Study shows how microplastics are internalized into living cells

Microplastics have polluted the global environment. These minute particles enter food chains and eventually end up in the digestive systems of humans and animals.

Microplastic that was exposed to the environment builds up an ecocorona (right) and is much more likely internalized by cells than pure unmodified microplastic (left). Image Credit: University of Bayreuth.

Such particles can also be inhaled. Moreover, small microplastics are not excreted but instead, they can become integrated into the body tissue.

Now, scientists from the University of Bayreuth have found that microplastic particles can easily enter the living cells if they were subjected to natural aquatic surroundings, that is, seawater and freshwater.

Biomolecules that occur in the water accumulate on the surfaces of microplastics, which support the internalization of these particles into cells. The team has reported the results of their study in the Science Advances journal.

Headed by Professor Dr. Christian Laforsch (Animal Ecology) and Professor Dr. Holger Kress (Biological Physics), the interdisciplinary research group targeted the microplastic particles, measuring around 3 µm in diameter, for their study. Such tiny particles are usually present in the environment.
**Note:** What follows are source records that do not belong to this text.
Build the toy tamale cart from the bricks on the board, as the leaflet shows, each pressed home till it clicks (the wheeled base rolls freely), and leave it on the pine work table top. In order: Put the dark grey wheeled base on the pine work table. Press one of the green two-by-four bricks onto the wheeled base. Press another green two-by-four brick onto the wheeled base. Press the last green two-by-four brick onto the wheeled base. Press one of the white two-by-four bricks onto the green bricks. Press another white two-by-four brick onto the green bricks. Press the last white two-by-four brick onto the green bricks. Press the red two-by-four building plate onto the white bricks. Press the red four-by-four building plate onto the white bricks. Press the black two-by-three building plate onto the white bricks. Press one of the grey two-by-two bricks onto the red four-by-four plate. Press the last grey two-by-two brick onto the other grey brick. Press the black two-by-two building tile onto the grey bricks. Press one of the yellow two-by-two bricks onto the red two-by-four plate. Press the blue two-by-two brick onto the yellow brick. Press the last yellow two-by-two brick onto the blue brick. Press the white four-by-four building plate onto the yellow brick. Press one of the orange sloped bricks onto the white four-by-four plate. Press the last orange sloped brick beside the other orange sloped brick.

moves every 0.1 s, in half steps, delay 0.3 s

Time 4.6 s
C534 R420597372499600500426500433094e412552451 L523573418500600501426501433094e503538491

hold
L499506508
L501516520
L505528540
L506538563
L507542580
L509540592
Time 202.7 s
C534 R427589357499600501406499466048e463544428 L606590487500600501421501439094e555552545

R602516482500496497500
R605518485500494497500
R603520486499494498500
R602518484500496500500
To replicate their exposure in aquatic environments, the researchers placed some microplastic particles in freshwater collected from an artificial pond, and then placed other microplastic particles in saltwater collected from a marine aquarium. In less than two weeks of exposure time, biomolecules were deposited on the particle surfaces.

Spectroscopic examinations indicate that these biomolecules are carbohydrates, amino acids, nucleic acids, and proteins. We are talking about an ‘eco-corona’ that forms on the microplastic particles in a natural environment.”

Anja Ramsperger, MSc, Study First Author and PhD Student, Department of Animal Ecology I, University of Bayreuth

Ramsperger is part of the Biological Physics group.

The researchers subsequently analyzed the microplastic particles covered with biomolecules to find out their mode of interaction with living cells. And for this purpose, they used cells from a recognized mouse cell line.

To differentiate whether the particles are truly internalized or simply bind to the cell exterior, the researchers stained the crucial constituents of the cell interior, called the actin filaments. The resulting microscopic images revealed the internalized particles in the form of “dark holes.”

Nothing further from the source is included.